I added i18n support to Zend Engine 2 (though it's still partial
one...), and one of its features contain awareness of BOM. So now you
can gracefully parse scripts with BOM if you use PHP 5.0.0b2 and
configure it with the option '--enable-zend-multibyte'.

These features are still experimental and under testing, so that I have
not been documented these but I'll add the entry to the manual,
ZEND_CHANGES and so on if I feel certain of the stability and
robustness of my patch, though I do not know when it is:)

Anyway, I'll close this bug if '--enable-zend-multibyte' option in PHP
5.0.0b2 is assured to work well for this problem. Comments are welcome.


Previous Comments:


[2003-10-27 09:24:21] kamor at worldonline dot fr

New and better solution in order to include some UTF-8 files without
including BOM chars. In fact previous solution works well with IE and
Mozilla but XHTML validation fails.

Well, the following solution is not the best but with some restrictions
in the code organisation gives good results:

Solution:
Insert 'ob_start()' before include() commands and 'ob_end_clean()'
after. This will clear all direct outputs produced by inclusions.

example:


This works well for pure function/class libraries.

Other solutions may be explored with other output buffer functions
(ob_*).



[2003-05-05 03:40:23] tokiee at sayclub dot com

for who are not familiar with UTF-8:

UTF-8(UCS Transformation Format 8) is not different to ASCII. it's
compatible with the ASCII: if you write your text in english with
UTF-8. you dont see any difference between the text in ASCII in each
byte. (and UTF-8 BOM is optional).

it's not quite a exact explanation of UTF-8 but: UTF-8 expands ASCII to
support Full UNICODE characters without disurbing any existing alphabet
order or something. so basically the UTF-8 is ASCII. and you dont have
to imagine it as totally new freak.

actually, when a modern Unicode-supported OS reads this UTF-8, the OS
needs to CONVERT it to real UNICODE internally. so the UTF-8 is rather
similar with URL encoding.

in ASCII world, each byte corresponds a character, up to 255
characters.

in UNICODE, two bytes corresponds a character, up to 65535 characters.
and it's totally a new system as you think.

in UTF-8, it's interesting, a character can be one byte, or two bytes,
or even 3, 4 bytes!. why is that so complicated but the rule is simple
and actually you dont have to handle this: OS will do it for you. 
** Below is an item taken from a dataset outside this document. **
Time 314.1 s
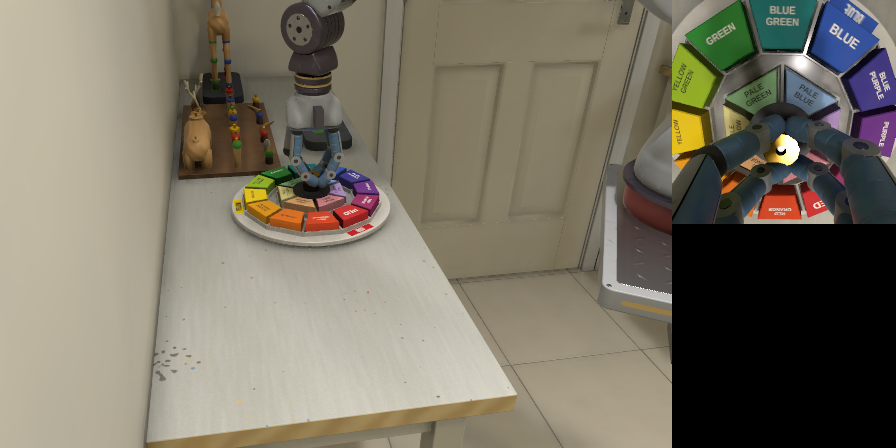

even if you have any software which does not understand the utf-8, it's
totally okay because it's ASCII transparent. so it "can be used with
normal string comparison functions for sorting and such." (quoted in
PHP.NET Reference: utf8_encode())



[2003-04-06 00:53:04] tronxoe at hotpop dot com

The BOM is still fine when the php file does not include another
Unicode file (by using @include()).

Another problem: If a php file is saved in unicode,  session and
cookies can not be used because "headers already sent ...". I think the
first 3 bytes has been sent in this case



[2003-02-08 06:10:51] [EMAIL PROTECTED]

Ok, the UTF-8 BOM was new to me.
If i find the time i'll have a look at it over the weekend.
I think the solution would be somewhere in zend's multibyte support
since i fear adding that bom to mbstring
alone does not do the trick.



[2003-02-07 23:13:07] bugzilla at jellycan dot com

The BOM (byte order mark) is a few bytes at the very front of a file
that act as a signature denoting what type of encoding has been used,
and in UTF16/32 it also makes the byte order (LE or BE). Although utf-8
is byte order independent, it has become popular on windows (perhaps
not so on unix) to make use of the BOM encoded in UTF-8 to flag the
file as being in UTF-8 format. This allows editors to determine the
type of the file from the first few characters instead of trying to
guess what type the file is. Ref: Textpad 4.6 (http://textpad.com)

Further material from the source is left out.